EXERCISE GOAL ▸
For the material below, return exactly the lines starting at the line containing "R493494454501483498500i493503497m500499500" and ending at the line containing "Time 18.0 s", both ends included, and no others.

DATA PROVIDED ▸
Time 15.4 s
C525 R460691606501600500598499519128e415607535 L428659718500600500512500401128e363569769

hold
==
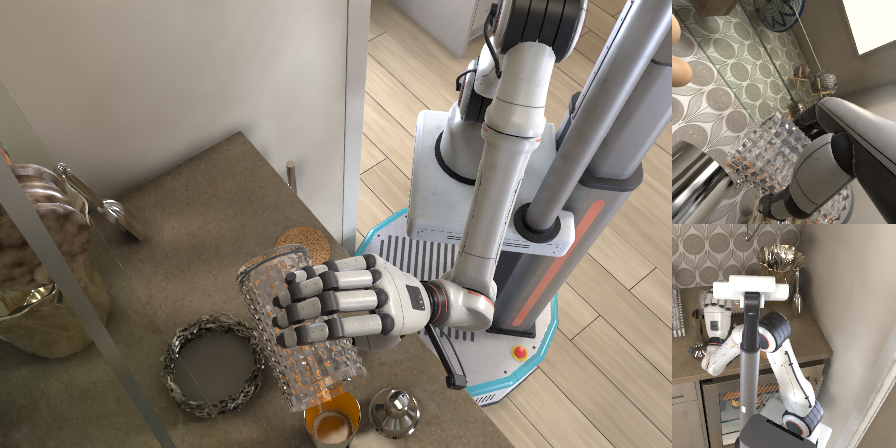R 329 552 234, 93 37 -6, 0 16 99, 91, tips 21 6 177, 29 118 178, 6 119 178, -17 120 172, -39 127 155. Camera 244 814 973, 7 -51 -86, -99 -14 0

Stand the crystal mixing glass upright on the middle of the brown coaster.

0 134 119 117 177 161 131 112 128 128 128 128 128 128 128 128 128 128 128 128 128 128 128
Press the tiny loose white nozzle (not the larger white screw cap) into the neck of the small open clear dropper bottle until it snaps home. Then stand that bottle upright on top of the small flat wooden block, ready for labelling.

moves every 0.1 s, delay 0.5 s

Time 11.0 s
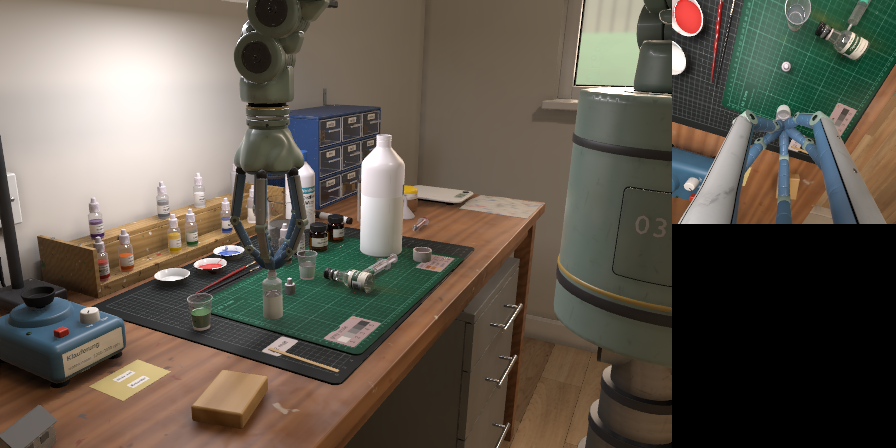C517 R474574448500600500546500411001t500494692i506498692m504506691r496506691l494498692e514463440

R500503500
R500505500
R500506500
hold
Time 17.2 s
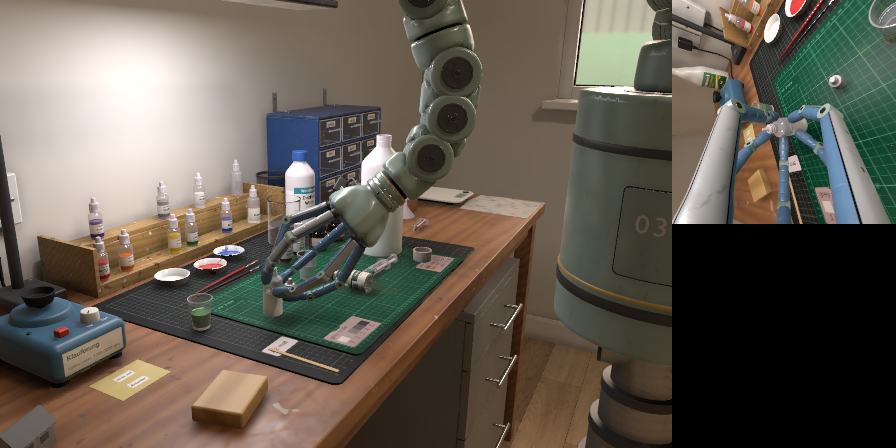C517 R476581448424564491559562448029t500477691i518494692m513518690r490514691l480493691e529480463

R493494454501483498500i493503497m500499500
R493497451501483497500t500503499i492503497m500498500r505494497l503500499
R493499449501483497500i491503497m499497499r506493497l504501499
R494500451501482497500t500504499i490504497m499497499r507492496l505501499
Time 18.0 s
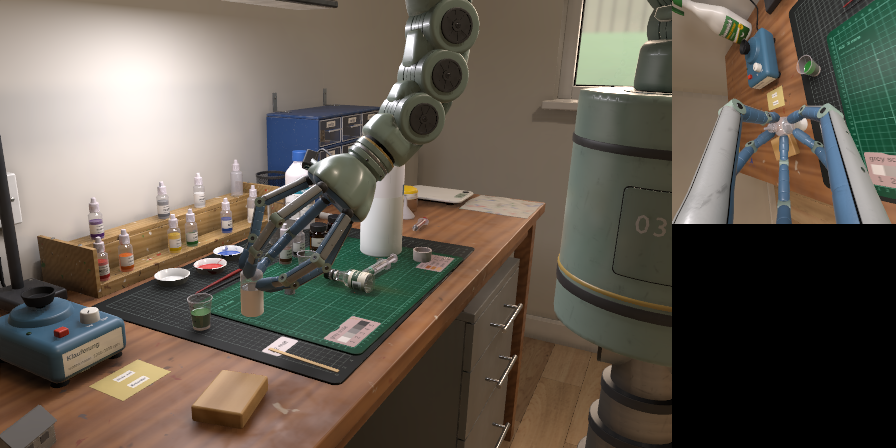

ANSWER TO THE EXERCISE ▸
R493494454501483498500i493503497m500499500
R493497451501483497500t500503499i492503497m500498500r505494497l503500499
R493499449501483497500i491503497m499497499r506493497l504501499
R494500451501482497500t500504499i490504497m499497499r507492496l505501499
Time 18.0 s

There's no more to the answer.